Más recientemente había añadido también piñas y brotes de plantas de hoja perenne al santuario de Martha, que llenaban la habitación de aroma a bosque. Había incluido todo aquello, le dijo, para simbolizar que su amor por ella estaba «siempre verde».
—Dios mío, Boris —se rió ella—, ¡eres un romántico! ¿Será adecuado que un duro comunista como tú haga todo esto?
Después de Lenin, le dijo a ella, «eres lo que más amo». Le besó el hombro desnudo y de repente se puso muy serio.
—Pero por si no lo has comprendido todavía —dijo—, mi partido y mi país deben ir siempre primero.
Ese súbito cambio, la mirada que puso… de nuevo Martha se echó a reír. Le dijo a Boris que lo comprendía.
—Mi padre piensa en Thomas Jefferson casi de la misma manera que tú en Lenin —le dijo.
Se estaban poniendo cómodos cuando de repente, silenciosamente, se abrió la puerta y entró una niña rubia que Martha supuso que tendría unos nueve años. Se dio cuenta al momento de que tenía que ser la hija de Boris. Tenía los ojos igual que los de su padre, «unos ojos extraordinarios, luminosos», escribió Martha, aunque de otras muchas maneras era muy distinta a él. Su rostro era vulgar, y carecía del irreprimible alborozo de su padre. Parecía triste. Boris se levantó y fue hacia ella.
—¿Por qué está tan oscuro? —dijo su hija—. No me gusta.
Hablaba en ruso, y Boris iba traduciendo. Martha sospechó que la niña sabía alemán, dado que se había escolarizado en Berlín, pero hablaba ruso simplemente porque estaba enfadada.
Boris fue a dar la luz del techo, una bombilla desnuda. Su árido brillo eliminó al instante la atmósfera romántica que él había conseguido crear con sus velas y sus santuarios. Le dijo a su hija que estrechase la mano a Martha, y la niña lo hizo, aunque con obvia desgana. A Martha la hostilidad de la niña le pareció desagradable, pero comprensible.
La niña le preguntó en ruso:
—¿Por qué vas tan bien vestida?
Boris le explicó que aquélla era la Martha de la que tanto le había hablado. Iba vestida tan bien, le dijo, porque era su primera visita a la embajada soviética, y por tanto se trataba de una ocasión especial.
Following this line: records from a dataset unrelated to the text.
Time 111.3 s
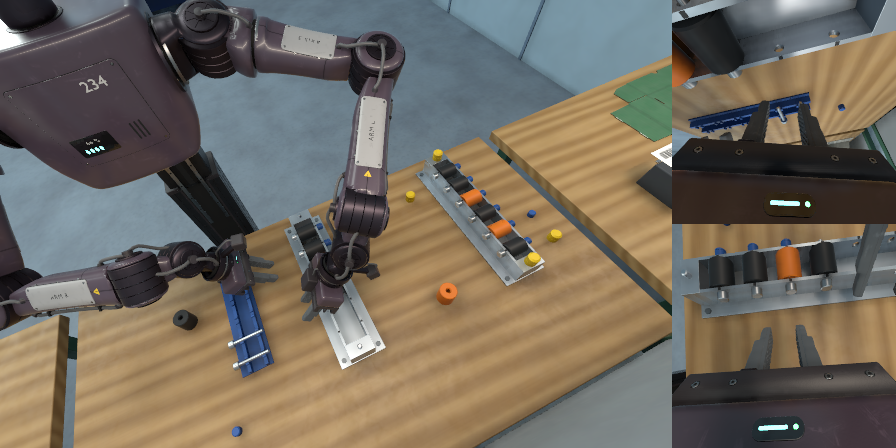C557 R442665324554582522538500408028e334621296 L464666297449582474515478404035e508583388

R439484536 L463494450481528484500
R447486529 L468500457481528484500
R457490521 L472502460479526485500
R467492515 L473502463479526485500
La niña examinó a Martha. Apareció un atisbo de sonrisa.
—Es muy guapa —dijo—. Pero está demasiado delgada.
Boris explicó que de todos modos Martha estaba muy sana.
Miró su reloj. Eran casi las diez en punto. Sentó a su hija en su regazo, la apretó contra sí, y suavemente le pasó la mano por el pelo. El y Martha hablaron de asuntos triviales mientras la niña miraba a Martha. Al cabo de unos momentos, Boris dejó de acariciarle el pelo y le dio un abrazo, la señal de que era hora de que se fuese a la cama. Ella hizo una reverencia y en alemán, a regañadientes, dijo:
—Auf Wiedersehen, Fräulein Marta.
Boris cogió a la niña de la mano y se dirigieron hacia su habitación.
En su ausencia, Martha examinó más detenidamente la habitación de él, y siguió haciéndolo cuando él volvió. De vez en cuando miraba hacia él.
—Lenin era muy humano —dijo él, sonriendo—. El habría entendido lo de tu rincón.
Se echaron en la cama y se abrazaron. El le contó su vida: que su padre había abandonado a la familia, y que a los dieciséis años ya se había unido a la Guardia Roja.
—Quiero que mi hija tenga una vida más fácil —dijo. Quería lo mismo para su país—. No hemos tenido más que tiranía, guerra, revolución, terror, guerra civil, hambruna… Si no nos atacan de nuevo, quizá tengamos una oportunidad de construir algo nuevo y único en la historia humana. ¿Lo entiendes?
A veces, mientras él le contaba esas historias, las lágrimas corrían por sus mejillas. Ella ya estaba acostumbrada. El le contó sus sueños para el futuro.
«Entonces me apretó muy fuerte contra su cuerpo», escribió ella. «Desde debajo de la clavícula hasta el ombligo le cubría su vello color miel, tan suave como el plumón… Realmente me parecía muy guapo, y me daba una sensación profunda de calidez, comodidad y proximidad.»
A medida que la noche llegaba a su fin, él hizo té y se lo sirvió en el vasito tradicional, de cristal transparente con un borde de metal.
—Ahora, querida mía —dijo él—, en las últimas horas has probado un poquito lo que es una velada «rusa».
«No sabía cómo decirle», escribió ella más tarde, «que aquélla había sido una de las veladas más extrañas que había pasado en toda mi vida». Una cierta premonición atemperaba su gozo. Se preguntaba si Boris, al implicarse tanto con ella, montando un rincón de Martha en la embajada y atreviéndose a llevarla a su alojamiento privado, no habría transgredido de alguna manera una prohibición no escrita. Tenía la sensación de que algún «ojo malévolo» había tomado nota. «Era», recordaba, «como si un viento oscuro hubiese entrado en la habitación».
Más tarde, por la noche, Boris la llevó en coche a casa.